Rebel Fork Framework
Contribution checklist

When contributing code to the Urho3D project, there are a few things to check so that the process goes smoothly.

First of all, the contribution should be wholly your own, so that you hold the copyright. If you are borrowing anything (for example a specific implementation of a math formula), you must be sure that you're allowed to do so, and give credit appropriately. For example borrowing code that is in the public domain would be OK.

Second, you need to agree that code is released under the MIT license with the copyright statement "Copyright (c) 2008-2022 the Urho3D project." Note here that "Urho3D project" is not an actual legal entity, but just shorthand to avoid listing all the contributors. You certainly retain your individual copyright. You should copy-paste the license statement from an existing .cpp or .h file to each new file that you contribute, to avoid having to add it later.

Third, there are requirements for new code that come from Urho3D striving to be a cohesive, easy-to-use package where features like events, serialization and script bindings integrate tightly. Check all that apply:

  • For new Component or UIElement subclasses, attributes should exist for serialization, network replication and editing. The classes should be possible to create from within the editor; check the component category and supply icons for them as necessary (see the files bin/Data/Textures/EditorIcons.png and bin/Data/UI/EditorIcons.xml.)
  • If the classes inherit attribute definitions from other classes, make sure that they are registered in the correct order on engine initialization.
  • Network replication of a component's attributes must be triggered manually by calling MarkNetworkUpdate() in each setter function that modifies a network-replicated attribute. See the Camera class for a straightforward example.
  • Define events where you anticipate that an external party may want to hook up to something happening. For example the editor updates its scene hierarchy window by subscribing to the scene change events: child node added/removed, component added/removed.
  • Mark all application-usable classes, structs and functions with the macro URHO3D_API so that they are exported correctly in a shared library build.
  • Please heed all the coding conventions and study existing code where unsure. Ensure that your text editor or IDE is configured to show whitespace, so that you don't accidentally mix spaces and tabs.
  • Whenever you are creating a major new feature, its usage should be documented in the .dox pages in addition to the function documentation in the header files. Create a new page if necessary, and link from an appropriate place in the existing documentation. If it's for example a new rendering feature, it could be linked from the Rendering page. If the feature introduces a completely new subsystem, it should be linked from the main page list in Urho3D.dox.

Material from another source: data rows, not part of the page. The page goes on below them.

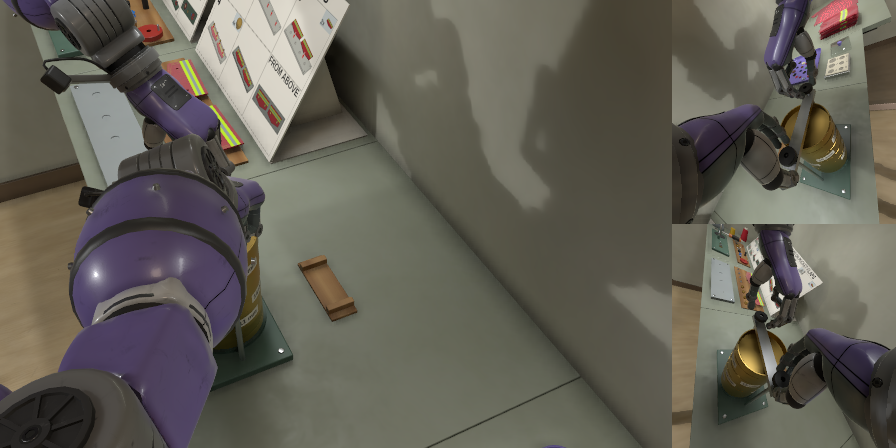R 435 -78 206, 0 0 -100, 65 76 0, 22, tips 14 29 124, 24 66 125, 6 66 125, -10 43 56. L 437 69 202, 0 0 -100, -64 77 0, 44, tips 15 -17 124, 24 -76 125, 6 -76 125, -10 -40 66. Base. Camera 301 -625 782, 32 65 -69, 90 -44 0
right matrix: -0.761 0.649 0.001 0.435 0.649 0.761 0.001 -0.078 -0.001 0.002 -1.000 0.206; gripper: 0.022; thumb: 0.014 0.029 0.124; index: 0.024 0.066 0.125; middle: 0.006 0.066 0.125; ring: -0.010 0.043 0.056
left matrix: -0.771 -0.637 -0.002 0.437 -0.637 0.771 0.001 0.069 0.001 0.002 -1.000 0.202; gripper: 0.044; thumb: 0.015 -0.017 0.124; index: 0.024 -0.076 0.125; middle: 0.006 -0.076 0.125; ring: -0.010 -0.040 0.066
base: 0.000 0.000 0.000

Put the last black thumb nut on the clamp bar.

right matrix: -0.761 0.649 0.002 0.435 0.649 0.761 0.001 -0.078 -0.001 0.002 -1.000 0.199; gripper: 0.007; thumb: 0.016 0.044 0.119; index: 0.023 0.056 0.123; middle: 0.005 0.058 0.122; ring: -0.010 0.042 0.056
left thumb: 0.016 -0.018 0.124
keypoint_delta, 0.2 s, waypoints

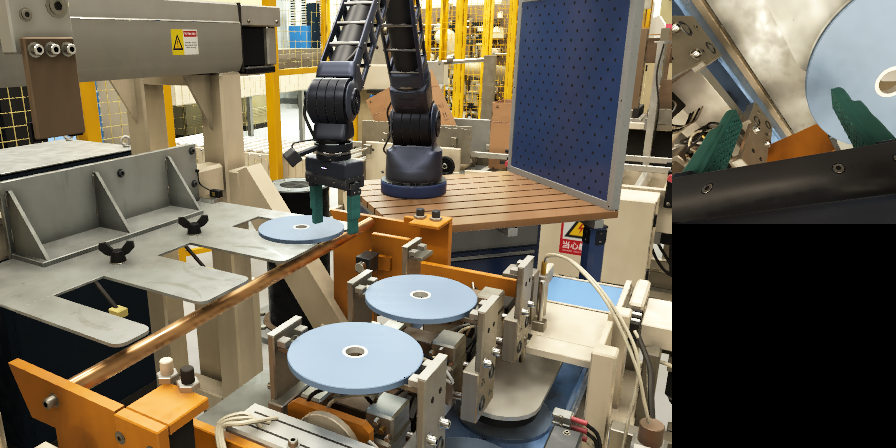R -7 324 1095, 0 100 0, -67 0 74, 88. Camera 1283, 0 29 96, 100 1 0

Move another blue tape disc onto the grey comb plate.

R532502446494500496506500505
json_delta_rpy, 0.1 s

Third party library considerations

  • When you add a new third-party library, insert its license statement to the LICENSE in the Source\ThirdParty directory. Only libraries with permissive licenses such as BSD/MIT/zlib are accepted, because complying for example with the LGPL is difficult on mobile platforms, and would leave the application in a legal grey area.
  • Prefer small and well-focused libraries for the Urho3D runtime. For example we use stb_image instead of FreeImage to load images, as it's assumed that the application developer can control the data and do offline conversion to supported formats as necessary.
  • Third-party libraries should not leak C++ exceptions or use of STL containers into the Urho3D public API. Do a wrapping for example on the subsystem level if necessary.